In this study, we have investigated the differences in resting-state functional connectivity between young carriers of genetic risk factors for AD and non-carriers using a candidate-gene approach (i.e., APOE and MAPT genes). These genes were selected as APOEe4 is consistently reported as a high-risk factor for AD [13], and MAPT is involved in tau production, which is aberrantly aggregated in AD and related tauopathies [14].
Additionally, the effect of connectivity and genotype on the Stroop task performance is investigated. Here, the Stroop task was chosen because it is widely used in both clinical and research settings as a reliable benchmark cognitive test in healthy young adults, for whom most clinical neuropsychological tools are unable to detect a change. It assesses selective attention, inhibition control, processing speed, cognitive load, and brain automaticity. Furthermore, previous evidence suggests that the Stroop effect is a robust predictor of neurodegeneration [15].
Methods
Study sample
A total of 392 young and cognitively healthy self-declared Chinese Han college students were recruited as an extension of the PREVENT-Dementia study [16] from Southwest University in Chongqing, China. Research ethics was provided by Southwest University’s local ethics committee. All participants provided informed written consent. Self-declaring as Han Chinese was part of the inclusion/exclusion criteria of the recruitment.

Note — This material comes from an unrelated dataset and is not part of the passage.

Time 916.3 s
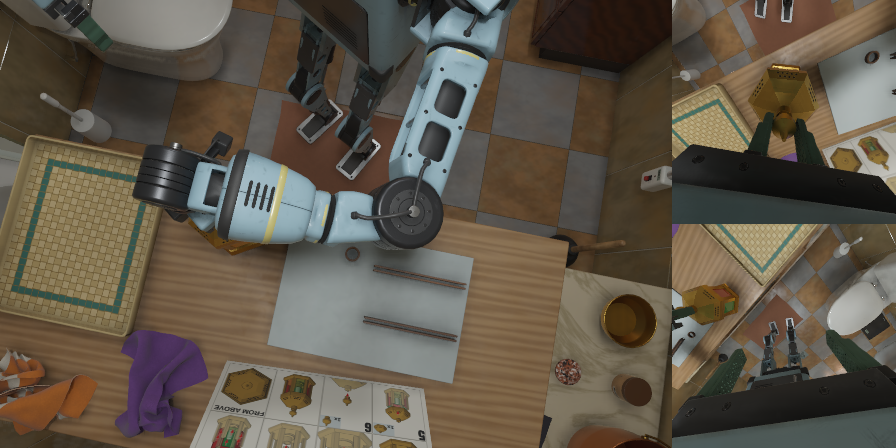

All participants provided a saliva sample for DNA genotyping. The genotypes for APOE and MAPT (rs242557) were determined by the Mass Array system (Agena iPLEX assay, San Diego, United States). For the purpose of this study, the study population was dichotomised based on (1) the presence of at least one copy of the APOEe4 allele (“APOEe4 carriers”); (2) the presence of the MAPT A allele, so that MAPT A and MAPT AG were grouped into one group (“MAPTA carriers”); (3) the presence of the MAPT G allele, so that MAPT G and MAPT AG were grouped into one group (“MAPTG carriers”). Based on the literature [17], we predicted that APOEe4 carriers and MAPTA carriers would have an increased risk for dementia in late life.
A subset of 155 participants underwent neuroimaging. Anatomical images from participants with poor segmentation quality and functional MRI images with poor acquisition quality were excluded resulting in a final dataset of 129 participants for the subsequent analysis. Demographic information is summarised in Table 1. There were no significant differences in gender, age, and education between the groups.
Neuroimaging acquisition
MRI imaging data were acquired on a 3 T Siemens whole-body scanner at Southwest University. Participants underwent brain scans at rest while instructed to keep their eyes closed and not to think about anything specific. Resting-state echo planar images were obtained (35 slices; slice thickness: 3 mm, TR/TE: 2000 ms/30 ms, flip angle: 80°, FOV: 192 × 192 mm2, voxel size: 3 × 3 × 3 mm3, slice acquisition: interleaved, total 330 measurements). Additionally, T1-weighted anatomical images were obtained using the Magnetisation Prepared Rapid Gradient Echo (MPRAGE) protocol (160 slices, slice thickness: 1 mm, TR/TE: 2300 ms/2.98 ms, flip angle: 9°, FOV: 240 × 256 mm2, voxel size: 1 × 1 × 1 mm3).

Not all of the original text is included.